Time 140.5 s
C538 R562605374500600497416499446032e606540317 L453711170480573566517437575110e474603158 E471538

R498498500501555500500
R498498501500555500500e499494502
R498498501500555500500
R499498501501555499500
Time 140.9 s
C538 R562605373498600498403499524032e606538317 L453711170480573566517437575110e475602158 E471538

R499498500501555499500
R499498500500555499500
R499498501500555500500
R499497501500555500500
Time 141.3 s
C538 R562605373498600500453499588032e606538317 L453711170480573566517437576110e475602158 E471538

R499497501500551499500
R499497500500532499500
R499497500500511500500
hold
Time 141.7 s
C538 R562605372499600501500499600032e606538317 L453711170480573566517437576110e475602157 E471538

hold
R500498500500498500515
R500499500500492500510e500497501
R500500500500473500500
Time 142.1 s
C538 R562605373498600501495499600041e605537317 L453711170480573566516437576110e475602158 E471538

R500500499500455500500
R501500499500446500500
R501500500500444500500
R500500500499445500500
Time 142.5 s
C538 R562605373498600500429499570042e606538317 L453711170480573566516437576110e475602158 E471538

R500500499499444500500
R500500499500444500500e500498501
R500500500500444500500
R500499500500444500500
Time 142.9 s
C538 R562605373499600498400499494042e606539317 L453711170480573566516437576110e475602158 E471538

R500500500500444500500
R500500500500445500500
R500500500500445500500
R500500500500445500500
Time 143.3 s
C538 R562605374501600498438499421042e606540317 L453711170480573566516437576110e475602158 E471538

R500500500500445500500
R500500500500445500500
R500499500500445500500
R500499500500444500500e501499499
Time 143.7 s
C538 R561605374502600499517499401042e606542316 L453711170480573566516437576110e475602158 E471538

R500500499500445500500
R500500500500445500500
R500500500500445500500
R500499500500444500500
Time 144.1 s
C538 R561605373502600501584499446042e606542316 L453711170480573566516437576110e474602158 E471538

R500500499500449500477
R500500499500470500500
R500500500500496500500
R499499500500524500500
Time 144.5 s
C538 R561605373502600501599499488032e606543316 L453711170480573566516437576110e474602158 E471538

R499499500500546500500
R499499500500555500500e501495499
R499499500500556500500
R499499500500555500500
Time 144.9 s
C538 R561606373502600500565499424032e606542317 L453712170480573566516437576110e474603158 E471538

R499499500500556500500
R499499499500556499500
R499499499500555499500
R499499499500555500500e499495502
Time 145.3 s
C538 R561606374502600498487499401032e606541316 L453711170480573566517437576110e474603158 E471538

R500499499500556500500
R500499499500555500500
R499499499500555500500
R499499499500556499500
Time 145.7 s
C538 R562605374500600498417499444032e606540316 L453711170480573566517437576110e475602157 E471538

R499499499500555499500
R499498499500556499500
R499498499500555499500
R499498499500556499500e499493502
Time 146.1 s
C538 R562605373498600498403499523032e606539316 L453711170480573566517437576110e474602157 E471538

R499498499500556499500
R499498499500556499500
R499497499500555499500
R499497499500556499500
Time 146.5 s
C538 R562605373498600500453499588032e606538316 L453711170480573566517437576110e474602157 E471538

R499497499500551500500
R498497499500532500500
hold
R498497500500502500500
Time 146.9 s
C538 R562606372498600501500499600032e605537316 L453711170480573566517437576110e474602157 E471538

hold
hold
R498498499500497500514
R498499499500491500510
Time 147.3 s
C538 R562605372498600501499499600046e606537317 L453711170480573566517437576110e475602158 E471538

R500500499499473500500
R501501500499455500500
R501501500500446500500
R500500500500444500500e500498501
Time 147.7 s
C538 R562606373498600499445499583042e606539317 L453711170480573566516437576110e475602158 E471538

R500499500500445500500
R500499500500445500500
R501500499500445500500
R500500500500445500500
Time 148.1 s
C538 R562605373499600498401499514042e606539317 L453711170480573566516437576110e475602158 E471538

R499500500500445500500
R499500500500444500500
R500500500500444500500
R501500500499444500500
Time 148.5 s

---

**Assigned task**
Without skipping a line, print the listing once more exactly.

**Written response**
Time 140.5 s
C538 R562605374500600497416499446032e606540317 L453711170480573566517437575110e474603158 E471538

R498498500501555500500
R498498501500555500500e499494502
R498498501500555500500
R499498501501555499500
Time 140.9 s
C538 R562605373498600498403499524032e606538317 L453711170480573566517437575110e475602158 E471538

R499498500501555499500
R499498500500555499500
R499498501500555500500
R499497501500555500500
Time 141.3 s
C538 R562605373498600500453499588032e606538317 L453711170480573566517437576110e475602158 E471538

R499497501500551499500
R499497500500532499500
R499497500500511500500
hold
Time 141.7 s
C538 R562605372499600501500499600032e606538317 L453711170480573566517437576110e475602157 E471538

hold
R500498500500498500515
R500499500500492500510e500497501
R500500500500473500500
Time 142.1 s
C538 R562605373498600501495499600041e605537317 L453711170480573566516437576110e475602158 E471538

R500500499500455500500
R501500499500446500500
R501500500500444500500
R500500500499445500500
Time 142.5 s
C538 R562605373498600500429499570042e606538317 L453711170480573566516437576110e475602158 E471538

R500500499499444500500
R500500499500444500500e500498501
R500500500500444500500
R500499500500444500500
Time 142.9 s
C538 R562605373499600498400499494042e606539317 L453711170480573566516437576110e475602158 E471538

R500500500500444500500
R500500500500445500500
R500500500500445500500
R500500500500445500500
Time 143.3 s
C538 R562605374501600498438499421042e606540317 L453711170480573566516437576110e475602158 E471538

R500500500500445500500
R500500500500445500500
R500499500500445500500
R500499500500444500500e501499499
Time 143.7 s
C538 R561605374502600499517499401042e606542316 L453711170480573566516437576110e475602158 E471538

R500500499500445500500
R500500500500445500500
R500500500500445500500
R500499500500444500500
Time 144.1 s
C538 R561605373502600501584499446042e606542316 L453711170480573566516437576110e474602158 E471538

R500500499500449500477
R500500499500470500500
R500500500500496500500
R499499500500524500500
Time 144.5 s
C538 R561605373502600501599499488032e606543316 L453711170480573566516437576110e474602158 E471538

R499499500500546500500
R499499500500555500500e501495499
R499499500500556500500
R499499500500555500500
Time 144.9 s
C538 R561606373502600500565499424032e606542317 L453712170480573566516437576110e474603158 E471538

R499499500500556500500
R499499499500556499500
R499499499500555499500
R499499499500555500500e499495502
Time 145.3 s
C538 R561606374502600498487499401032e606541316 L453711170480573566517437576110e474603158 E471538

R500499499500556500500
R500499499500555500500
R499499499500555500500
R499499499500556499500
Time 145.7 s
C538 R562605374500600498417499444032e606540316 L453711170480573566517437576110e475602157 E471538

R499499499500555499500
R499498499500556499500
R499498499500555499500
R499498499500556499500e499493502
Time 146.1 s
C538 R562605373498600498403499523032e606539316 L453711170480573566517437576110e474602157 E471538

R499498499500556499500
R499498499500556499500
R499497499500555499500
R499497499500556499500
Time 146.5 s
C538 R562605373498600500453499588032e606538316 L453711170480573566517437576110e474602157 E471538

R499497499500551500500
R498497499500532500500
hold
R498497500500502500500
Time 146.9 s
C538 R562606372498600501500499600032e605537316 L453711170480573566517437576110e474602157 E471538

hold
hold
R498498499500497500514
R498499499500491500510
Time 147.3 s
C538 R562605372498600501499499600046e606537317 L453711170480573566517437576110e475602158 E471538

R500500499499473500500
R501501500499455500500
R501501500500446500500
R500500500500444500500e500498501
Time 147.7 s
C538 R562606373498600499445499583042e606539317 L453711170480573566516437576110e475602158 E471538

R500499500500445500500
R500499500500445500500
R501500499500445500500
R500500500500445500500
Time 148.1 s
C538 R562605373499600498401499514042e606539317 L453711170480573566516437576110e475602158 E471538

R499500500500445500500
R499500500500444500500
R500500500500444500500
R501500500499444500500
Time 148.5 s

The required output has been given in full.